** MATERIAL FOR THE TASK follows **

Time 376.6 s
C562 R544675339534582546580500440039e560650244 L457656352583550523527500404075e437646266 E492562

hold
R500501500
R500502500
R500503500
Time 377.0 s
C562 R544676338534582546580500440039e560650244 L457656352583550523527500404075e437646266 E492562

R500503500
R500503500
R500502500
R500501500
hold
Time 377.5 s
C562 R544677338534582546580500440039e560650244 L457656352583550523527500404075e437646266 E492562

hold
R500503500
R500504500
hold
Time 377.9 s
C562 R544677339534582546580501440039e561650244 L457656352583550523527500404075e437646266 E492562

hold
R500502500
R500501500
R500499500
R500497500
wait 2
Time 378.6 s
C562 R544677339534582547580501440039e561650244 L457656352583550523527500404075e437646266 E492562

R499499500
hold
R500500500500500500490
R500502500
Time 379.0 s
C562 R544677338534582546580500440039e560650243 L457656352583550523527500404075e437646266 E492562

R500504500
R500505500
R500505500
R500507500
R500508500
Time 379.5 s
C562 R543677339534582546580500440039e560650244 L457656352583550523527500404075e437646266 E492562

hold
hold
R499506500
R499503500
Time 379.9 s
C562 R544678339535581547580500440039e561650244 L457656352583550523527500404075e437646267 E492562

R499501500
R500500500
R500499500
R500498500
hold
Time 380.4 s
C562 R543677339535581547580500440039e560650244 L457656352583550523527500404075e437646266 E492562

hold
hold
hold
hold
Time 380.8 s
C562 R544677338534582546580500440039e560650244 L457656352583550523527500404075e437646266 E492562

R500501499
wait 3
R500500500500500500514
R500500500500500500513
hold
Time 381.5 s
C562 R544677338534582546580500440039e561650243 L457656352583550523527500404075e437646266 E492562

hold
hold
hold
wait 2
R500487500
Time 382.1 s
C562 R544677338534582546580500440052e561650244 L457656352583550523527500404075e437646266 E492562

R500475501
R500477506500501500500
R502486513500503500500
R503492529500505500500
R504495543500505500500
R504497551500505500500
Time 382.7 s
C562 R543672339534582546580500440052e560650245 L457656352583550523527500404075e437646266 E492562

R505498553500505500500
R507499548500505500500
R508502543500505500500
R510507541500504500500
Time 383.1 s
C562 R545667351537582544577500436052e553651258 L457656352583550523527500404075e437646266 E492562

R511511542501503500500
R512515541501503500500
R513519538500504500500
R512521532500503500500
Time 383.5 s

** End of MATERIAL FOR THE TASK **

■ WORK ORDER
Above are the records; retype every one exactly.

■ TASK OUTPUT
Time 376.6 s
C562 R544675339534582546580500440039e560650244 L457656352583550523527500404075e437646266 E492562

hold
R500501500
R500502500
R500503500
Time 377.0 s
C562 R544676338534582546580500440039e560650244 L457656352583550523527500404075e437646266 E492562

R500503500
R500503500
R500502500
R500501500
hold
Time 377.5 s
C562 R544677338534582546580500440039e560650244 L457656352583550523527500404075e437646266 E492562

hold
R500503500
R500504500
hold
Time 377.9 s
C562 R544677339534582546580501440039e561650244 L457656352583550523527500404075e437646266 E492562

hold
R500502500
R500501500
R500499500
R500497500
wait 2
Time 378.6 s
C562 R544677339534582547580501440039e561650244 L457656352583550523527500404075e437646266 E492562

R499499500
hold
R500500500500500500490
R500502500
Time 379.0 s
C562 R544677338534582546580500440039e560650243 L457656352583550523527500404075e437646266 E492562

R500504500
R500505500
R500505500
R500507500
R500508500
Time 379.5 s
C562 R543677339534582546580500440039e560650244 L457656352583550523527500404075e437646266 E492562

hold
hold
R499506500
R499503500
Time 379.9 s
C562 R544678339535581547580500440039e561650244 L457656352583550523527500404075e437646267 E492562

R499501500
R500500500
R500499500
R500498500
hold
Time 380.4 s
C562 R543677339535581547580500440039e560650244 L457656352583550523527500404075e437646266 E492562

hold
hold
hold
hold
Time 380.8 s
C562 R544677338534582546580500440039e560650244 L457656352583550523527500404075e437646266 E492562

R500501499
wait 3
R500500500500500500514
R500500500500500500513
hold
Time 381.5 s
C562 R544677338534582546580500440039e561650243 L457656352583550523527500404075e437646266 E492562

hold
hold
hold
wait 2
R500487500
Time 382.1 s
C562 R544677338534582546580500440052e561650244 L457656352583550523527500404075e437646266 E492562

R500475501
R500477506500501500500
R502486513500503500500
R503492529500505500500
R504495543500505500500
R504497551500505500500
Time 382.7 s
C562 R543672339534582546580500440052e560650245 L457656352583550523527500404075e437646266 E492562

R505498553500505500500
R507499548500505500500
R508502543500505500500
R510507541500504500500
Time 383.1 s
C562 R545667351537582544577500436052e553651258 L457656352583550523527500404075e437646266 E492562

R511511542501503500500
R512515541501503500500
R513519538500504500500
R512521532500503500500
Time 383.5 s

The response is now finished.